2. TER DOCUMENTAÇÃO DA DÍVIDA
O registro da dívida precisa ser comprovado. Os documentos mais utilizados no varejo são:
• Carnê de crédito assinado: o título mais comum. Deve conter valor, vencimento e assinatura do cliente.
• Nota promissória: tem forte valor jurídico. Veja como usar no artigo sobre nota promissória.
• Nota fiscal (NF-e): comprova a operação comercial e os itens entregues.
• Comprovante de entrega (canhoto): confirma que o cliente recebeu a mercadoria.
Sem documentação, a negativa fica vulnerável à contestação judicial e pode se tornar uma negativação indevida.
3. TENTAR A COBRANÇA AMIGÁVEL ANTES
Antes de incluir o cliente nos birôs, é fortemente recomendado registrar ao menos uma tentativa de contato para cobrança. Isso protege o lojista juridicamente e aumenta as chances de receber sem precisar chegar à negativação.
4. INFORMAR O CLIENTE SOBRE A INTENÇÃO DE NEGATIVAR
De acordo com a Súmula 359 do STJ, a notificação oficial é responsabilidade do birô de crédito, não da loja. Porém, comunicar o cliente antes da inclusão é uma boa prática que reduz conflitos e, muitas vezes, resolve o pagamento.
5. REALIZAR A INCLUSÃO PELO SISTEMA
Com o contrato ativo no birô e a documentação em mãos, o lojista insere os dados do cliente inadimplente no sistema.
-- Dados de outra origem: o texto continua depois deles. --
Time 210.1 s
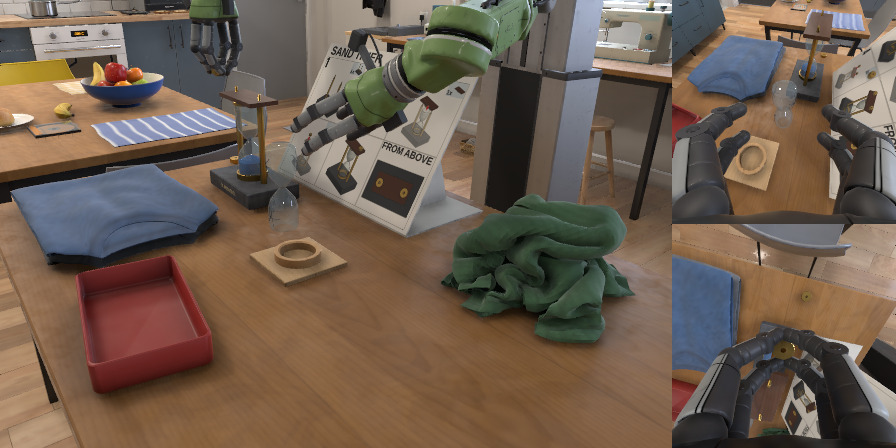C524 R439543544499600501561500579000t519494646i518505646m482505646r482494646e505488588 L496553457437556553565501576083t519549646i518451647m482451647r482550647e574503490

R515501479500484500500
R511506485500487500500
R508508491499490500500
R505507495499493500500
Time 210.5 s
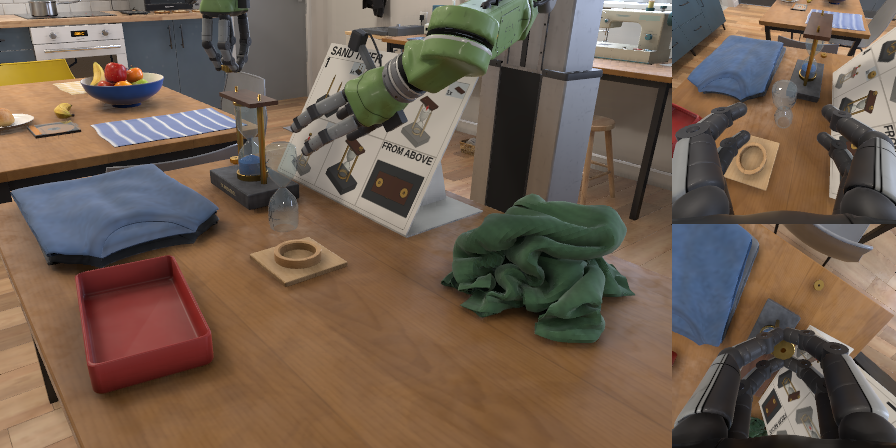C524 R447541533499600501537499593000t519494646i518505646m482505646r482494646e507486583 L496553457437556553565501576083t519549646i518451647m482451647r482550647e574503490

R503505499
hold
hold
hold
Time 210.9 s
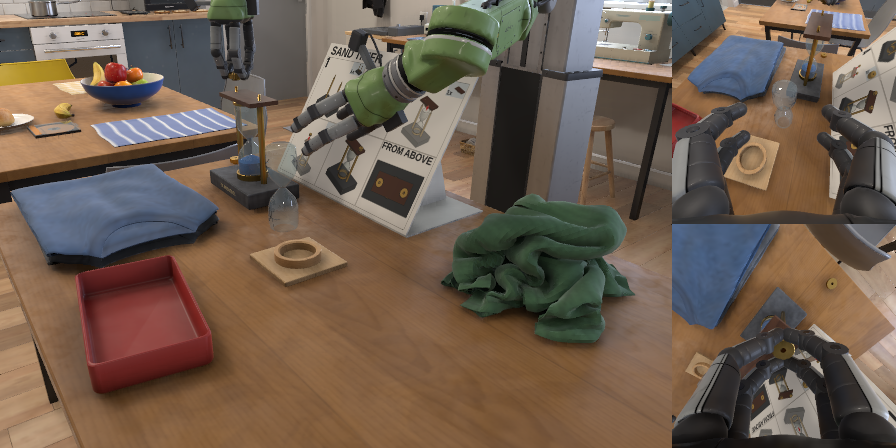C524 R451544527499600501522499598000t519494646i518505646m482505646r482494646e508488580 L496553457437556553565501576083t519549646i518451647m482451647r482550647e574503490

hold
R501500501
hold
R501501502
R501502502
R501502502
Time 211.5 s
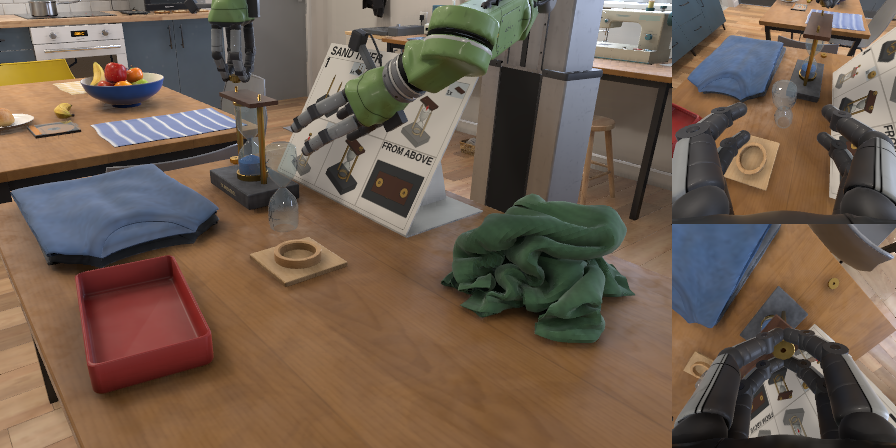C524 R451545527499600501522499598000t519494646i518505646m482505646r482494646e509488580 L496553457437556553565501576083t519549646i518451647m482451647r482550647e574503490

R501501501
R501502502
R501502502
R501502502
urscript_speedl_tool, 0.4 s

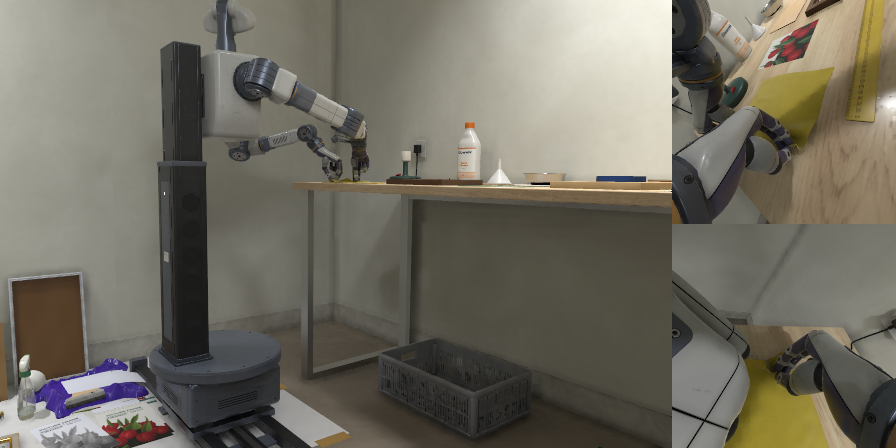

As informações necessárias são:
• Nome completo e CPF do devedor
• Valor da dívida e data de vencimento original
• Código do credor e dados da dívida
Após a inclusão, a restrição no CPF do cliente fica ativa em todos os pontos de consulta filiados ao birô.
OS PERIGOS DA NEGATIVAÇÃO INDEVIDA
A negativação indevida é aquela feita sem fundamento legal válido: sobre dívidas não pagas, dívidas prescritas (com mais de 5 anos), valores incorretos ou contra a pessoa errada. Ela é causa frequente de ações por danos morais contra lojistas.
Os tribunais têm condenado credores ao pagamento de indenizações que variam de R$ 3.000 a mais de R$ 20.000 por negativação indevida, valores muito superiores a maioria das dívidas do crediário. Prevenir esse erro é muito mais barato do que remediar.
Antes de negativar, o lojista deve verificar:
• Se a dívida realmente existe e está documentada.
• Se o cliente não pagou por outro canal (caixa, transferência, PIX). Confira o histórico de pagamentos.
• Se a dívida não está prescrita. Dívidas com mais de 5 anos não podem ser negativadas.
• Se o valor registrado é o correto. Juros abusivos ou valores errados tornam a negativação irregular.
Além disso, após o pagamento, o nome do cliente deve ser retirado dos birôs em até 5 dias úteis, conforme exigência do Artigo 43 do CDC. A demora injustificada também pode gerar processo por danos morais.
Para entender como estruturar um acordo para pagamento de dívidas com segurança jurídica antes de chegar à negativação, leia o guia completo sobre acordo de dívidas.
DÚVIDAS FREQUENTES
1. Qual a diferença entre negativar no SPC/Serasa e protestar em cartório?
A negativação restringe o crédito do consumidor nos birôs de forma rápida e acessível, com prazo máximo de 5 anos pelo CDC. O protesto em cartório é um ato público, com efeitos mais amplos e sem prazo de prescrição, e serve como título executivo extrajudicial em eventual ação judicial.
2. Em quanto tempo o nome do cliente deve ser limpo após o pagamento?
O prazo legal é de até 5 dias úteis após a confirmação do pagamento, conforme o Artigo 43 do CDC. A demora injustificada além desse prazo já foi fundamento para condenações por danos morais em tribunais brasileiros.
3. Posso negativar uma dívida de mais de 5 anos?
Não. Dívidas com mais de 5 anos estão prescritas e não podem mais ser incluídas nos birôs de crédito. Negativar uma dívida prescrita configura negativação indevida e pode gerar condenação por danos morais.
4. O que acontece se o cliente contestar a negativação?
Se o cliente provar que a dívida foi paga ou que a negativação é indevida, o lojista pode ser obrigado a pagar indenização por danos morais. Por isso, antes de negativar, confirme a existência da dívida, o valor correto e o histórico de pagamentos do cliente no sistema.